Zhang Dongdong, Chen Zhihong, Wu Jixiang, Ning Ning, Chen Lin, Tian Xiaodong
Peking University First School of Clinical Medicine, Peking University First Hospital, Beijing, People's Republic of China.
Department of Gastrointestinal Surgery, Peking University International Hospital, Beijing, People's Republic of China.
BMC Infect Dis. 2025 May 13;25(1):693. doi: 10.1186/s12879-025-11097-w.
Hepatitis E virus (HEV) typically induces self-limiting infection but can establish persistent infection, particularly in patients with compromised immune systems. However, the literature on HEV infection in patients undergoing chemotherapy is limited.

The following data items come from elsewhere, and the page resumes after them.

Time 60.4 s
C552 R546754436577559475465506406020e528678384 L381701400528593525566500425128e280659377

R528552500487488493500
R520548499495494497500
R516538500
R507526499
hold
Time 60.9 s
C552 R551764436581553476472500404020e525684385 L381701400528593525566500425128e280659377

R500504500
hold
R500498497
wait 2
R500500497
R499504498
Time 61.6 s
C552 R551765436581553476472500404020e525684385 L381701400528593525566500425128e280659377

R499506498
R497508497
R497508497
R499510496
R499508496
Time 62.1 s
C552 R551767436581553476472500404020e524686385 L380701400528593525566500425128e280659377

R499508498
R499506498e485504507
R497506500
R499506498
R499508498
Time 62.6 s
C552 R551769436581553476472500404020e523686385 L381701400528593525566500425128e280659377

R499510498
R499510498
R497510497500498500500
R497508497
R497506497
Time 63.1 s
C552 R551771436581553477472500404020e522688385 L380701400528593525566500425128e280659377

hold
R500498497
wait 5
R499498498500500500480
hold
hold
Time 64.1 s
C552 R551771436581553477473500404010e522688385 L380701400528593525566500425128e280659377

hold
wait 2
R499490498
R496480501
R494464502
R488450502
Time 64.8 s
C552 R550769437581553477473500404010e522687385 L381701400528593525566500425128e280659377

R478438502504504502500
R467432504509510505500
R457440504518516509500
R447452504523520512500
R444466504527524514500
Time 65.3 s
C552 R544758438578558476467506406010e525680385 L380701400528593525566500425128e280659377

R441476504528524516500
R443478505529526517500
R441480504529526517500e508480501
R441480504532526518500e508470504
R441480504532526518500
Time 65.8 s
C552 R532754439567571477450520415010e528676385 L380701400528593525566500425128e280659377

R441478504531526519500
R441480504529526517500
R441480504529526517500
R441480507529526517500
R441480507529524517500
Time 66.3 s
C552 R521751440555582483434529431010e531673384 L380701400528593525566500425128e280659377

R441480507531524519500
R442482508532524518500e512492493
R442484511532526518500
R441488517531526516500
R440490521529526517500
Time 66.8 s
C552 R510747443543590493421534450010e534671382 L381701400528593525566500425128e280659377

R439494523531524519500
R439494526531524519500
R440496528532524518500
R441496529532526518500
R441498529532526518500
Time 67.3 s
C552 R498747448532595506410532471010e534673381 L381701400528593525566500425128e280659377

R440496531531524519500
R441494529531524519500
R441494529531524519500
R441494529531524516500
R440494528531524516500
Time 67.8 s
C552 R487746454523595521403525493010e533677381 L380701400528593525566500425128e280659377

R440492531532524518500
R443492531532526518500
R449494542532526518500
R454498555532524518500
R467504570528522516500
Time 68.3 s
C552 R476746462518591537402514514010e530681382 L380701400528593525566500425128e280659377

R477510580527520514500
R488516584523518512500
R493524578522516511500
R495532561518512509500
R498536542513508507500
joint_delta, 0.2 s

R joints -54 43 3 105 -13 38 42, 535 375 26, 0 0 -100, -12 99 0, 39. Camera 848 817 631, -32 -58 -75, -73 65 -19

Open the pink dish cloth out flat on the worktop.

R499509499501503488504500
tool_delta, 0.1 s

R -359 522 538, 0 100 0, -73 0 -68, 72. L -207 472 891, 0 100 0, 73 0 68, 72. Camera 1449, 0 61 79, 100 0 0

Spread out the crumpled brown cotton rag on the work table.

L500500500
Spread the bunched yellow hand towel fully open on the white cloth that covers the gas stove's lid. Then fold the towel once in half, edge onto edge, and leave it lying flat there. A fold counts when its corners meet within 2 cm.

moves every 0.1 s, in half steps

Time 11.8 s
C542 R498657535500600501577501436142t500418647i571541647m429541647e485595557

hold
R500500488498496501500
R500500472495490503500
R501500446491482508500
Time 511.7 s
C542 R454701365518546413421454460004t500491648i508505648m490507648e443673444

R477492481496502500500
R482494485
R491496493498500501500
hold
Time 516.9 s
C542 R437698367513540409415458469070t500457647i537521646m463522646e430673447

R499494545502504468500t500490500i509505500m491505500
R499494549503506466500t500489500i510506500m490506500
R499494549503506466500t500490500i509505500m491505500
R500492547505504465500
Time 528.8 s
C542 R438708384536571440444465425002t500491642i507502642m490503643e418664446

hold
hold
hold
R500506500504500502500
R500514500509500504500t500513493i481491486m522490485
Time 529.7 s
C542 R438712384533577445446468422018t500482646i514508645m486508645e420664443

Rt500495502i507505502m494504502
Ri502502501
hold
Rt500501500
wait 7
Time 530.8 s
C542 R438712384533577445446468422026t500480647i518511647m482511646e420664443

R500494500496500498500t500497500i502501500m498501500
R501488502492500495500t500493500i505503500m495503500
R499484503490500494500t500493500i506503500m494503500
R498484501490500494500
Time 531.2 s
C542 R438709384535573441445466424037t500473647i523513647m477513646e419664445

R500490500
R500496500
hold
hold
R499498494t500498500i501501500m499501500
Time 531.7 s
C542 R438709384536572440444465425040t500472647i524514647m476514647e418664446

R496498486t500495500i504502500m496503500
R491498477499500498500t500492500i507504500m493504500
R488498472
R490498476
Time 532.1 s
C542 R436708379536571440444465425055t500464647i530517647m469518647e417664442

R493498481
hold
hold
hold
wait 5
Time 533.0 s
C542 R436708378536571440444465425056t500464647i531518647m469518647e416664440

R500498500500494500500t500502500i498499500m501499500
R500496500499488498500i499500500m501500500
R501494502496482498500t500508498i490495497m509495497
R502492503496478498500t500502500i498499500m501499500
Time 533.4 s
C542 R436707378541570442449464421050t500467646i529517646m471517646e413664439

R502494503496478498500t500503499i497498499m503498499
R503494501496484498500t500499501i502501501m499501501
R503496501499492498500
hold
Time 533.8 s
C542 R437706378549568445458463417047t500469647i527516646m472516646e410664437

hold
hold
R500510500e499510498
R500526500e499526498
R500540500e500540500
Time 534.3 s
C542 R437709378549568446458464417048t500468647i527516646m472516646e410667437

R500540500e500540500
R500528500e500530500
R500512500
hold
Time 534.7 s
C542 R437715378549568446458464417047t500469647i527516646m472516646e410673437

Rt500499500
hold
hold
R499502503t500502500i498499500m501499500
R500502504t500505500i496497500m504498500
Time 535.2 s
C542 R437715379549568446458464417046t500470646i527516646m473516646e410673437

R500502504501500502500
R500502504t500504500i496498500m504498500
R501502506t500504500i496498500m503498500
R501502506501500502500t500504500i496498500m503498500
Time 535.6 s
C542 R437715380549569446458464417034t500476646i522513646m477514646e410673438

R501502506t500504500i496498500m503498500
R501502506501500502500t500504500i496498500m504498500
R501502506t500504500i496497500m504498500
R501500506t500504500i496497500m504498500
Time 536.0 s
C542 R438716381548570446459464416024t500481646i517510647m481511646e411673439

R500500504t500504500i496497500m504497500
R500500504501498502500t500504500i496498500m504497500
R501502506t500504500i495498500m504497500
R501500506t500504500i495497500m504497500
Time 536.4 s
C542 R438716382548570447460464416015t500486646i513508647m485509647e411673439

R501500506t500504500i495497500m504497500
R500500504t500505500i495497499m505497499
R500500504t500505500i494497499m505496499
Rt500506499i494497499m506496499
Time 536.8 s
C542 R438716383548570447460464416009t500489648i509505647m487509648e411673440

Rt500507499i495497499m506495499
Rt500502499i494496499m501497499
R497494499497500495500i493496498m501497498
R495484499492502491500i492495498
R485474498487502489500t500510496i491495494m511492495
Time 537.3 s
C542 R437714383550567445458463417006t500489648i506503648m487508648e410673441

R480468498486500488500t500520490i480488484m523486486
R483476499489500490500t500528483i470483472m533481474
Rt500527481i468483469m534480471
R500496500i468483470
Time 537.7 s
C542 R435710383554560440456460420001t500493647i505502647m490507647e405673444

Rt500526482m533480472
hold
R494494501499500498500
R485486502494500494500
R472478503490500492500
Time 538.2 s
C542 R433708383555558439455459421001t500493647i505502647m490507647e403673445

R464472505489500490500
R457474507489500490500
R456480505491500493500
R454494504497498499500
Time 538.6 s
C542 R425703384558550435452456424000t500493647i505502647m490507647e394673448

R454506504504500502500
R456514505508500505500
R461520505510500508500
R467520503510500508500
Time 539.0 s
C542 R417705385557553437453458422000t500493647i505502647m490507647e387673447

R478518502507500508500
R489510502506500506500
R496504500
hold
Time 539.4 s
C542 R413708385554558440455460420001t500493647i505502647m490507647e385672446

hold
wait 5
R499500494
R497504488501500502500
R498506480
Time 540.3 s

A 46-year-old Chinese male patient with rectal cancer underwent ten cycles of chemotherapy and targeted therapy. Routine blood tests revealed grade 4 bone marrow suppression necessitating emergency admission. On the second day following admission, the patient presented with high fever that was determined to be chemotherapy-induced febrile neutropenia (FN). However, despite the recovery of white blood cell counts, the fever persisted, and the levels of aminotransferases and bilirubin continued to rise. Two weeks after admission, next generation sequencing of blood samples revealed evidence of HEV. The patient underwent symptomatic and supportive treatment and was discharged after a 30-day hospitalization. One month after discharge, the transaminase and bilirubin levels were within the normal range.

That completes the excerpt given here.